The Brenneman assert that they took the car back to Barrier for warranty repair of its transmission in the fall of 2008. The Brenneman also claim that after a month-long delay, Barrier informed them that a replacement transmission was on back order. The Brenneman grew tired of waiting and surrendered possession of the car to Barrier. They believed that by surrendering possession and foregoing a lemon law claim, they satisfied their obligations under the retail installment contract. Ford repossessed the car on November 3, 2008, and sent the Brenneman a notice of its plan to sell the vehicle on November 5, 2008.
Ford arranged for the car to be sold at auction by Manheim Seattle, which conducts weekly vehicle auctions in Washington and other states. The car sold for $13,000, leaving a balance of more than $10,000 due on the Brennemans' retail installment contract. Ford mailed a statement of sale to the Brennemans that set forth those figures and the deficiency they owed.
When the Brennemans did not pay the deficiency, Ford sued to recover the monies due under the retail installment contract. The Brennemans responded by raising several defenses, including claims that Ford's action was barred by its failure to give proper notice of the sale and that the sale was not commercially reasonable under the Uniform Commercial Code.
Ford moved for summary judgment and provided documents showing that it mailed the notice of its plan to sell the car, as well as the statement of sale, to the address on the Brennemans' vehicle registration. Ford added that the car was sold "as is" to the highest bidder, and that the sale "was through an experienced dealer in a recognized market in a commercially reasonable manner." Clerk's Papers (CP) at 33. Ford also provided a certification from its business records custodian stating that it had demanded payment on the contract and that the Brennemans had refused or been unable to pay.
The Brennemans responded that they did not receive notice of the sale because it was sent to an address where they had resided "in the past" rather than their current mailing address, which is the address included in their contract with Ford.
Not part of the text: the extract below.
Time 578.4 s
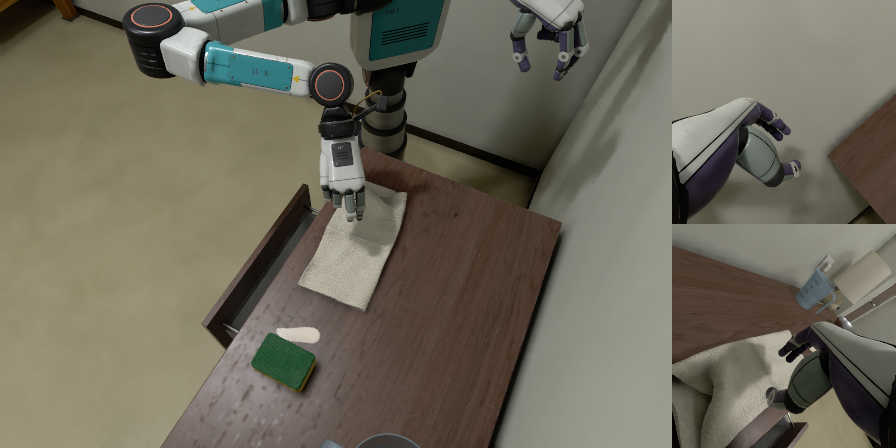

CP at 49. They also asserted that their • surrender of the car to the dealer satisfied their contract obligations with Ford.
During the hearing on Ford's motion, the Brennemans acknowledged that nothing in the contract or the law stated that surrender of the car would take care of any outstanding contractual obligations. Nor could they cite any law stating that a car's defect allows an owner to void a related sales contract. The trial court granted Ford summary judgment on the issue of the Brennemans' liability, but it requested additional briefing concerning the car's value and the appropriate judgment amount.
The Brennemans then moved for reconsideration and asserted that issues of fact remained as to whether they had actually defaulted on the contract, whether Ford's sale of the car was commercially reasonable, and whether they had adequate notice of the sale. They argued that their car payments were timely until they surrendered possession, and that they never received a notice of default. They also maintained that the car's inoperative transmission had to be fixed to make Ford's sale of the car commercially reasonable, and that the vehicle registration form that Ford submitted was not authentic.
In a separate memorandum addressing the car's value, the Brennemans contended that the value at the time of sale, based on the current "Blue Book" figure, was approximately $23,000. CP at 76, 77. They asserted in the alternative that the car was defective and had no retail commercial value.
The Brennemans' memorandum cites to both the Kelley Blue Book and the National Automobile Dealer Association (NAD A) valuations. We refer to the average of these valuations as the "Blue Book" for ease of reference.
Ford's response concerning the car's value attached the auctioneer's condition report stating that the vehicle was drivable and that its overall condition was average at the time of sale. The report also showed that the car was valued at $10,650 before the auction. Ford argued that the car was not defective and not without value.
In response to the Brennemans' motion for reconsideration, Ford again asserted that it had shown the car was operable at the time of default and that the Brennemans had provided no competent evidence to support their claim to the contrary. Ford also argued that it had shown, with the certification from its business records custodian, that the Brennemans were in default. Ford added that the vehicle registration it had submitted was valid but argued that even if its notice of the sale was insufficient, the Brennemans had not disclosed any resulting loss.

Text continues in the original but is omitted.